Klare Ansage aus Karlsruhe: Bundesgerichtshof erlaubt Abbildungen von Fototapeten
Dem Urteil war ein jahrelanger Streit vorausgegangen: Ein Fotograf hatte es sich zur Aufgabe gemacht, Bilder von Fototapeten im Netz aufzuspüren und gegen ihre Nutzung juristisch vorzugehen.
Typisch dafür waren Aufnahmen von Ferienwohnungen oder Hotelzimmern, etwa auf einschlägigen Buchungsportalen. Aber auch Aufnahmen, die Privatpersonen in Sozialen Medien geteilt hatten, wurden abgemahnt. In einem weiteren Fall ging es um eine Medienagentur, die auf ihrer Internetpräsenz eine Abbildung von einer selbst gestalteten Webseite hochgeladen hatte. Darauf war eine Fototapete in einem Gastraum eines Tenniscenters zu sehen.
Fototapeten verkaufen und dann die Nutzung abmahnen – fragwürdiges Geschäftsmodell eines Fotografen
Der Fotograf behauptete, dass er beziehungsweise seine Firma das Urheberrecht an diesen Aufnahmen habe. Und dass es sich bei der Darstellung solcher Fototapeten um eine kommerzielle Nutzung handle. Mit dieser Begründung forderte er Schadensersatz von den Nutzenden ein.
Folgte auf diese Schadensersatzforderung keine Zahlung, ging der Fotograf einen Schritt weiter und reichte Klage ein. Offenbar fühlten sich einige Betroffene von diesem Vorgehen derart eingeschüchtert, dass sie zähneknirschend die – teils vierstelligen – Beträge beglichen, ohne es auf einen Rechtsstreit ankommen zu lassen.

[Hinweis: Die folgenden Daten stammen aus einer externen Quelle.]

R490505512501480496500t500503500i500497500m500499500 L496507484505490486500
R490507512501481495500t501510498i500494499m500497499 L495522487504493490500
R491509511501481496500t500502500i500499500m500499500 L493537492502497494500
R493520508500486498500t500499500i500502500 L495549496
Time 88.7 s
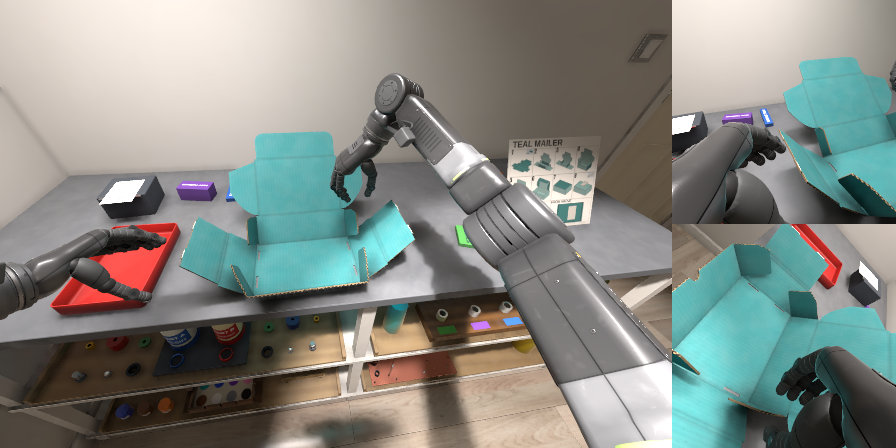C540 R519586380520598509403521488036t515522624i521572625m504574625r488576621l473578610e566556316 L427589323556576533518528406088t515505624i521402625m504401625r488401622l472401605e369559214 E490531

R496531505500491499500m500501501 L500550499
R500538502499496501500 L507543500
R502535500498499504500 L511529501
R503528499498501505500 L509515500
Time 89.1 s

BGH: Wer Fototapeten verkauft, muss mit ihrer öffentlichen Abbildung rechnen
Der Bundesgerichtshof (BGH) schob dem Abmahndrang des Fotografen nun jedoch einen Riegel vor. Am vergangenen Mittwoch kam man in Karlsruhe zu dem Urteil,
„dass die Nutzung von Abbildungen einer Fototapete im Internet die nach dem Urheberrechtsgesetz geschützten Rechte an den auf der Tapete abgedruckten Fotografien nicht verletzt.“
Das Gericht begründete seine Entscheidung unter anderem damit, dass es „üblich“ sei, dass Privatpersonen wie gewerblich orientierte Unternehmen öffentlich Aufnahmen von dekorierten Innenräumen zeigten – online wie offline. Eine solche Nutzung sei „im für den Urheber vorhersehbaren Rahmen der vertragsgemäßen Verwendung der Fototapeten“. Heißt im Klartext: Wer Fototapeten verkauft, muss damit rechnen und es hinnehmen, dass Dritte Aufnahmen davon im Netz öffentlich zeigen, egal ob zu privaten und gewerblichen Zwecken.
Konkludente Einwilligung für „übliche“ Nutzungen – nicht nur bei Fototapeten?
Der Fotograf hatte auf den Fototapeten auch keine Nennung seines Namens als Urheber oder andere lizenzrechtliche Einschränkungen angebracht. Die Nutzenden waren dem Gericht zufolge zu Recht davon ausgegangen, dass mit dem Kauf der Fototapete eine mögliche Nutzung bereits abgegolten sei. In der juristischen Fachsprache nennt sich das eine „konkludente Einwilligung“.
Interessant ist das Verfahren zudem, weil es über den Fall mit den Fototapeten hinaus Wirkung entfalten könnte. Denn auf die „konkludente Einwilligung“ des Urhebers bzw. der der Urheberin könnten sich in Zukunft auch andere Nutzende berufen, so der Bundesgerichtshof in seinem Urteil, wenn „ihre Nutzungshandlungen aus objektiver Sicht als üblich anzusehen sind“.